For each scanned input data point, x.sub.i, the decomposition of
(x.sub.i , x.sub.i) or (G.sub.j, x.sub.i) is evaluated, and if it
the validation fails beyond a threshold, then x.sub.i is assigned
to be the next center, G.sub.j+1. If all/coverage G.sub.j
points/centers are assigned in this manner, the remaining data
points are validated similarly. If there is a failure, then either
the number of centers are increased, or a previously assigned
center is given up in favor of the new one, e.g., based on
closeness of previously selected centers based on (G.sub.j,
G.sub.j').
[3334] In one embodiment, an image ad network detects efforts to
bypass the ad network by putting dummy unknown web sites, so that
if a publisher attempts to bypass the network and reuse ad landing
page link, the attempt can be detected, logged, and notified.
[3335] In one embodiment, a layer of cognitive processing with
rules engine is used with a deep learning machine, e.g., using Z
number for rules (e.g., having a rule that in summer, people
usually wear short sleeve shirts, or people usually wear short
sleeve shirts with cargo pants) to match, infer, recognize, or
correlate objects in images.
[3336] In one embodiment, a 3D model is learned by using a
rotating/pivoting controllable pedestal as a platform to support an
object and/or camera and take pictures/videos for training, e.g., a
shoe out of a class as a representative, to teach the learning
machine recognize the orientation attributes.
[3337] In one embodiment, the ads displaying the items of the
competitor merchants are not displayed on the merchant's webpage,
by filtering the matching sources or limiting the source to the
particular merchant. In one embodiment, the visual ads are based on
the image, text, and history/behavior of user.
[3338] In one embodiment, the consensus voting is used with for
crowd tagging, so that bad actors or mistakes are detected, and a
person making repeated mistake (e.g., beyond threshold) is
identified and notified, or dropped.
[3339] In one embodiment, when a feature selection occurs often
enough (e.g., with CPU cost lowered), the feature selector is moved
up in a priority to an earlier pass at the data/image.
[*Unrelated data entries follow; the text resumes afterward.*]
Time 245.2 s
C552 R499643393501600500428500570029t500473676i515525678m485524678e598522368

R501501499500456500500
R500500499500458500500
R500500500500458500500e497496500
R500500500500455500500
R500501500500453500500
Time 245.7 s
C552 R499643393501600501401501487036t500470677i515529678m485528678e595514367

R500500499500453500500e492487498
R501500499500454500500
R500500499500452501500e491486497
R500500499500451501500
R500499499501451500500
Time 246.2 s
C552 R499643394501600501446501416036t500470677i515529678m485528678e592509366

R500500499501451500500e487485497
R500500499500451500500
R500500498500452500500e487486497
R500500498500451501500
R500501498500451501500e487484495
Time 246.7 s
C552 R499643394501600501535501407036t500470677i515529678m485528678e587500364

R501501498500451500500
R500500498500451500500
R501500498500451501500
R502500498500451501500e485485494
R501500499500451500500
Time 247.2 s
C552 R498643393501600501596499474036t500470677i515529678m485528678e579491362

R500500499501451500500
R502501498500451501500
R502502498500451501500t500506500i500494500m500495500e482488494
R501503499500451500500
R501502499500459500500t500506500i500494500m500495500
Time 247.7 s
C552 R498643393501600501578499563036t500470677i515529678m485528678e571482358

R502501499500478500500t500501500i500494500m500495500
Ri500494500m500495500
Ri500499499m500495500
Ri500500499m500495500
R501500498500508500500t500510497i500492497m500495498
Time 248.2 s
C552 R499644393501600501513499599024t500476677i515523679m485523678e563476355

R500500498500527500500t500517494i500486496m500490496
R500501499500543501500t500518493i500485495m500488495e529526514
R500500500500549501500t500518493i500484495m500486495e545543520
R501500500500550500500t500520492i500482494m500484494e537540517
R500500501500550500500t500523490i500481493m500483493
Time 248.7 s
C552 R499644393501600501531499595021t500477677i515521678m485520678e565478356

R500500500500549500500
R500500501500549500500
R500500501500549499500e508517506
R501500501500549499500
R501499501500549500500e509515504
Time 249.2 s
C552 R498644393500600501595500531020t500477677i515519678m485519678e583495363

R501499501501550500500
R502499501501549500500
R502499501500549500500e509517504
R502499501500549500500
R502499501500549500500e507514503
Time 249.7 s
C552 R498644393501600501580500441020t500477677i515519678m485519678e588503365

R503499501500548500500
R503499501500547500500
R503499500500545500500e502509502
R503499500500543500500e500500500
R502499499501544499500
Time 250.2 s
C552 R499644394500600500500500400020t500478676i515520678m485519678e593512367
[3340] In one embodiment, the fine level detection of a component
is done as a later task, e.g., asynchronously or as needed, for
example, a deep recognition for detecting the seams on the shoe may
be done at a later time or based on triggers (demand, number of
inquiries)
[3341] In one embodiment, a learning machines discovers new
patterns in a class, such as a new shoe, by for example detecting
unelected features. In an embodiment, such features are stored for
later correlation and pattern recognition, as the instances
increase.
[3342] In one embodiment, a face recognition engine
recognizes/detects micro expressions (e.g., happy, angry, sad,
contempt, etc.) for behavior analysis (e.g., for humans) by frame
by frame analysis, e.g., for automation for psychological
analysis.
[3343] In one embodiment, the tone of skin, hair color, and/or eve
color is detected and matched with clothing and shoes and/or lip
stick and other accessories, automatically, based on fashion rules
and color rules.
[3344] In one embodiment, the SVM use (proximity) kernels based on
similarity measures assigned, e.g., by crowd tagging, as the input
to kernel matrix, e.g., indicating the similarities between objects
and/or object components, e.g., shoes, shoe laces and other
features of the shoe. One embodiment, uses similarity measures on
the component/feature level. One embodiment isolates the feature,
e.g., via correlation. One embodiment determines several labels
(for components) and assess similarities on the components via
their labels, tag components (e.g., red band on the heel).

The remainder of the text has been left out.